Recently I wrote about an internal Lync Server CMS replication issue we were experiencing. While we were fixing that issue, we also had a report come in that our Response Groups were not working properly. Hooray! When it rains, it pours I suppose.
We use Lync RGS for simple Hunt Groups – like Tech Support, and Purchasing, and Sales, etc. – all inbound phone calls (other than private DIDs) come into Lync, then to an Exchange Auto Attendant – and then to Response Groups. They are pretty important to us.
We are a managed services provider (MSP), so having our Tech Support Response Group Queue down is not good — really not good. Let’s see what’s going on, shall we? Warning: there are a lot of screen shots below. I apologize in advance for all the scrolling you’re about to do.
Symptom 1: When you called a response group directly, you get a fast busy.
Symptom 2: When you called our main number and Exchange AA picks up and you transferred to a Response Group, you got a “call cannot be completed” and got sent back to the AA.
Symptom 3: When you called a Response Group while tracing S4 in OCSLogger/Snooper – you get a nice generic 26017 entry
Symptom 4: When you restarted the Response Group Service (RTCRGS), it consistently pushed errors related to WorkflowRuntime and Contact Objects.
And another curious “Information” log entry in the middle of those…
That doesn’t make sense. At all.
I started by focusing on the 31067 error and begun looking at the RGS Application Endpoints in the Lync Shell.
Then I verified those Application Contact Objects existed in ADSI Edit – and they did.
And…
So that’s annoying.
Let’s go back to the 31035 Event. I traced all the RGS items in OCSLogger/Snooper while I restarted the server and found this curious log:
TL_ERROR(TF_COMPONENT) [2]1C38.2C98::11/16/2014-02:45:12.980.00000457 (RgsHostingFramework,AepManager.StartConnectingAep:aepmanager.cs
(1144))(0000000002D826E8)[Exit] – Could not establish AEP AEP address=[sip:RtcApplication-77d9d0db-f566-4ed7-85b7-c03996c65e80@mirazon.com], exception=[System.InvalidOperationException: An application endpoint with the same uri already exists on the CollaborationPlatform.
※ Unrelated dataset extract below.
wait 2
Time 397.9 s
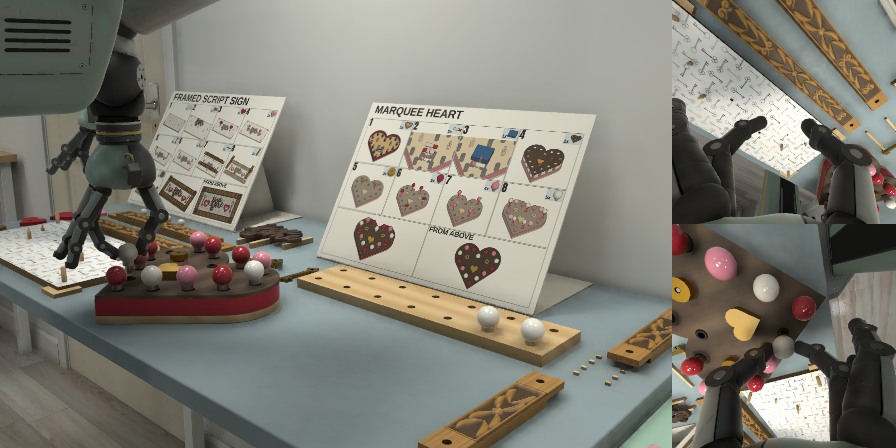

Okay. That’s the RGS Presence Watcher. Interesting.
Another interesting log entry just above it:
TL_ERROR(TF_COMPONENT) [1]1C38.216C::11/16/2014-02:44:11.371.00000238 (RgsHostingFramework,AepManager.StartConnectingAep:aepmanager.cs
(1144))(0000000002D826E8)[Exit] – Could not establish AEP AEP address=[sip:RtcApplication-77d9d0db-f566-4ed7-85b7-c03996c65e80@mirazon.com], exception=[System.InvalidOperationException: The requested Performance Counter is not a custom counter, it has to be initialized as ReadOnly.
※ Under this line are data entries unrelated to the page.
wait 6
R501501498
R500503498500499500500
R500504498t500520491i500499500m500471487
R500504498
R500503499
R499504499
Huh…Performance Counters. I reached out to some friends and they asked me to look at the Registry Entry for the Windows Workflow Foundation entries.
Specifically, I was asked about HKLM – System -> CurrentControlSet -> Services -> WWF 3 and WWF 4 like below:
You’ll notice that under PerIniFile it references PerfCounters.ini. That’s what it says now. Before, it said “PerfCounters_d.ini” (with the underscore d) which is odd.
At my friends’ recommendation, I reloaded the performance counters in both WWF 3.0 and 4.0 folders.
And the following log entries appear:
And:
Okay. I waited and took a deep breath. And I restarted Response Groups – RTCRGS again.
Hooray! You could see RGS Stop and Start, and the Application Endpoints were created without error.
All is well.
So, what was the problem? I guess the Response Group problem was related to Performance Counters – specifically the Windows Workflow Foundation performance counters. Reloading those fixed whatever it was that was cause the RGS Errors at the top of this blog post.